The government is implementing a US$ 2 billion investment programme. The new programme, announced in April 2015, includes 130 investment projects to upgrade energy infrastructure and increase power generation capacity. The state energy company, Uzbekneftegas, will also start implementing energy infrastructure upgrades in 2015, the total cost of which will be US$ 7.1 billion, with some expenditures expected to be funded as part of the government investment programme. Construction of the Uzbek section of the Central Asia-China gas pipeline is also expected to begin in 2015, with a total cost of US$ 800 million. In addition, Uzbekneftegaz is planning to invest US$ 18.65 billion in the development of the oil and gas complex of Uzbekistan between 2015 and 2019.

The government is continuing efforts to improve tax administration. The State Tax Committee (STC) of Uzbekistan is in the process of developing IT solutions for risk-based audits in order to simplify tax administration for micro, small and medium-sized enterprises. The system will help to detect risks of tax under-reporting or fraud to focus inspectors’ attention on the most risky taxpayers.

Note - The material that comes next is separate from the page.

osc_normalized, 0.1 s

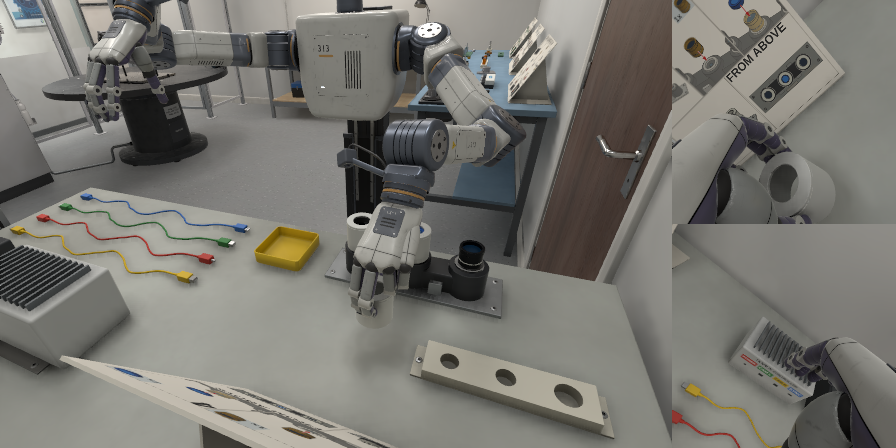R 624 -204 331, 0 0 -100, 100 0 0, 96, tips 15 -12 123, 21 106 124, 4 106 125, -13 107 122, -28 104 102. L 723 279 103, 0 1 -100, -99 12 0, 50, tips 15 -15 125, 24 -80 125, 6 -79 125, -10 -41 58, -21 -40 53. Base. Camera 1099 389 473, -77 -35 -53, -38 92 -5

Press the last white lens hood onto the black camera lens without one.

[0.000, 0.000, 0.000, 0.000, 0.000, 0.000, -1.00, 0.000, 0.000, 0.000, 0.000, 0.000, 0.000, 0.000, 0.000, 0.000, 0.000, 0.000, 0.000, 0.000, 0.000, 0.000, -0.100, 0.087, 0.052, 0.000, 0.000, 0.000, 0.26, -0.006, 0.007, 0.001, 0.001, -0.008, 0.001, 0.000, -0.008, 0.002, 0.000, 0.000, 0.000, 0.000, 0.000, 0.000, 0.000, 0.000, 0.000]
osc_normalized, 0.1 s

Measures to protect private businesses have been introduced. The programme “On measures to ensure reliable protection of private property, small business and private entrepreneurship, the removal of barriers to their rapid development” was approved in May 2015. It establishes a single procedure and frequency of scheduled inspections of micro and small businesses and farms, starting from 1 July 2015. Also, Uzbekistan’s updated securities market law came into force in June 2015, which is expected to simplify securities emissions and make the process more effective.